[apparmor] [PATCH 3/3] AppArmor: export known rlimit names/value mappings in securityfs

John Johansen john.johansen at canonical.com
Sat Dec 31 21:38:53 UTC 2011


On 12/31/2011 01:01 PM, Kees Cook wrote:
> On Sat, Dec 31, 2011 at 12:22:09PM -0800, John Johansen wrote:
>> On 12/31/2011 01:07 AM, Kees Cook wrote:
>>> Since the parser needs to know which rlimits are known to the kernel,
>>> export the name/value mappings via the "rlimit" subdirectory in the
>>> securityfs "features" directory.
>>>
>> So I have a different concern than Seth's, which may make things easier.
>>
>> Basically we don't need the rlimit entry #, it doesn't hurt to have it here
>> it just isn't needed.  The interface defines a fixed ordering, and the kernel
>> remaps that to its internal order if it needs it.
>>
>> Sorry I didn't have the specifics earlier, but I had to dig back and refresh
>> my memory of what was needed.
>>
>> What we need for rlimits is
>> - which ones are supported
>> - whether setting more than the current tasks limit is supported
>>
>> Currently the rlimit rules control setting only the current tasks rlimits.
>> But rlimits where extended a while ago to allow setting other tasks limits
>> as well.
>>
>> We are going to extend our support with the policy db, providing matching
>> against the target tasks profile.
>>
>> I was thinking a mask of the rlimits by name might be sufficient.  It seems
>> silly to use multiple files for that.
>>
>> And then we can have another boolean file indicating the extended match support
>
> Do you mean like this?
>
> features/rlimit/
>      mask ("cpu fsize data stack ...")
>      extended_match ("no")
>
yeah I think that is sufficient, of course if you think we need an individual file
for each, I can live with that too

I think the dividing line for me on the more sysfs vs. procfs style interface
is whether the kernel needs to be able to accept a write/update of the value.
None of these do so how we group them, put them in a directory (individual
files), or are grouped in a single file.  Is a little more based on what feels
right.

I don't really expect the set of rlimits to change much, and it just feels
like a set of related things that could be specified together as a mask like
capabilities even (of course the names are more useful) so I don't mind
sticking them together in a single file.

The extended_match (or what ever we call it) feels like a different piece of info
so it should go in its own file.  As for the extended_match name, that feels like
a really poor choice.  Maybe
   foreign_task?
   task_match?

suggestions welcome


>> So now to messing with the spec,
>>
>> I was thinking perhaps something similar for file and network as well
>>    a mask of the supported permissions
>>    and other files for other parts of what is supported
>>
>>    eg.
>>    file/
>>      mask  (exec,read,write,append,link,..)
>>      owner (true)  #simple ownership test we currently do
>>      link_pair (true)
>>      extended_owner (false)  #arbitrary matching against owner info
>
> Okay, sounds easy to do.
>
>> ...
>> Hrmm thinking about it some of the conditional matching stuff should probably
>> be pulled out of file and stuck in a separate directory.  Call it matching or
>> dfa.
>>    matching/
>>      dfa16 - support the newer dfa16 format
>>      dfa32 - support the newer larger dfa32 format
>>      diff_encode - support differential encoding
>>      kernel_var - support kernel vars
>>      back_refs - support back references
>>      ..
>>      owner
>>      extended owner
>
> So remove "owner" and 'extended_owner" from "file/" and move it here?
>
So, yes.  But the current upstream dfa only supports owner currently.  I don't
think we need to actually mention the other things that are not supported currently.

To be clear
   matching/
     owner

is it right now, unless you really want to put in entries that say "false".

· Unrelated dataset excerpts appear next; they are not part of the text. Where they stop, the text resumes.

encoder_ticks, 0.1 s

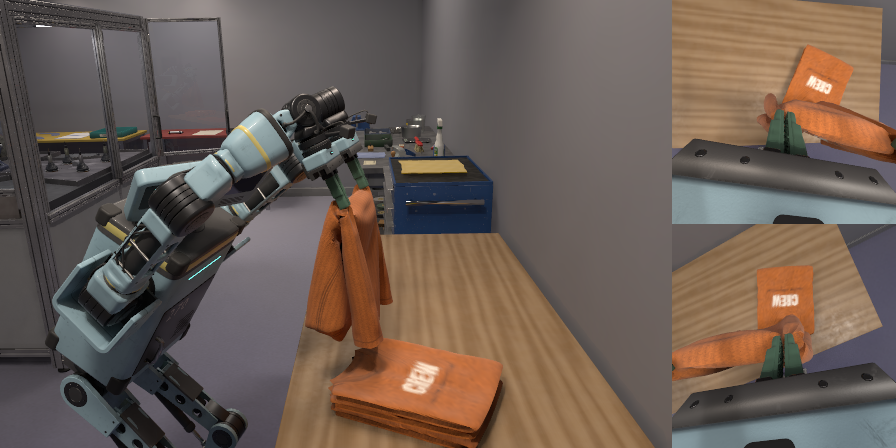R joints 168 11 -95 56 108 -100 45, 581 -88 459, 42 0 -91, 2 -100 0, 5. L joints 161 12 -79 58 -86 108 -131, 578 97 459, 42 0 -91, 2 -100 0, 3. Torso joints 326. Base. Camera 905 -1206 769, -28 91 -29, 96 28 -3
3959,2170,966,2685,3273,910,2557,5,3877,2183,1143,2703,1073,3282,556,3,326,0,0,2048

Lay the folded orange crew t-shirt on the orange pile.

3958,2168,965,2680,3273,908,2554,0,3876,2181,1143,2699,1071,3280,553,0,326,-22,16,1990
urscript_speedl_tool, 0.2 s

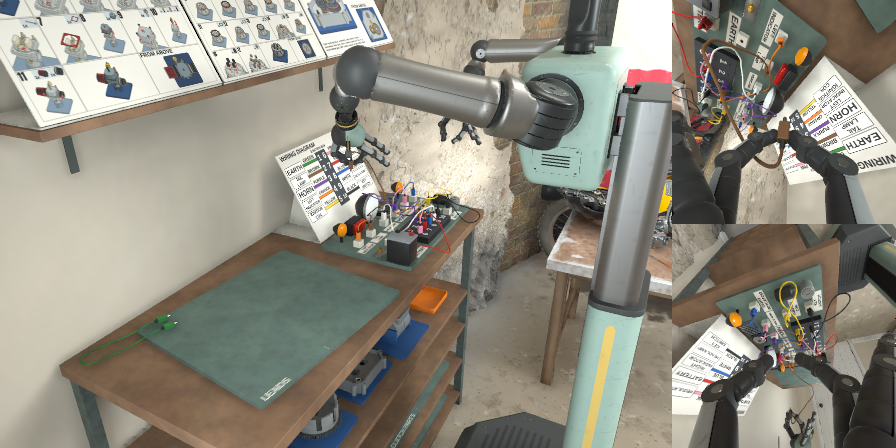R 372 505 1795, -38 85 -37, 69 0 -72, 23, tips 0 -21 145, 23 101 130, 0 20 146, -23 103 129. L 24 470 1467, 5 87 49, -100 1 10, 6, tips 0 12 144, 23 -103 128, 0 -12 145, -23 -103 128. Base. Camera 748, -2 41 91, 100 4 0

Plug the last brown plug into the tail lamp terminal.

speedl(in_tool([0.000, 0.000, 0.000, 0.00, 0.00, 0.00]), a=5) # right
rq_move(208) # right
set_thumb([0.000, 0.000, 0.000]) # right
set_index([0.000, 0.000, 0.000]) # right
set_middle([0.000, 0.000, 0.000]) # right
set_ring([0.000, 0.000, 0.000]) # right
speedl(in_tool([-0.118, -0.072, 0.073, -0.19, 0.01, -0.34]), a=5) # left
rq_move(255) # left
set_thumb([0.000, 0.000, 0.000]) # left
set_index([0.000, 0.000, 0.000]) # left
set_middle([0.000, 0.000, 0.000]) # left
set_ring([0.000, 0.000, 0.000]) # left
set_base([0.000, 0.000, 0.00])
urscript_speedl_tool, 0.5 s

Or we could rework this a little bit so it wasn't an individual entry for each
if you want.  It would be something like
   matching/
     format - notflex dfa16 dfa32
     options - diff_encode, kernel_var, back_refs
     conditionals - owner extended_owner, ...

I don't really care either works for me


>> And while we are at messing with the spec it might be worthwhile grouping all
>> the domain transition ones together in a dir
>>    domain/
>>      change_hat
>>      change_hatv
>>      change_profile
>>      change_onexec
>>
>> and in the future we can add stacking etc.
>
> Okay, I'll split it out.
>

Thanks kees, feel free to propose changes to the spec.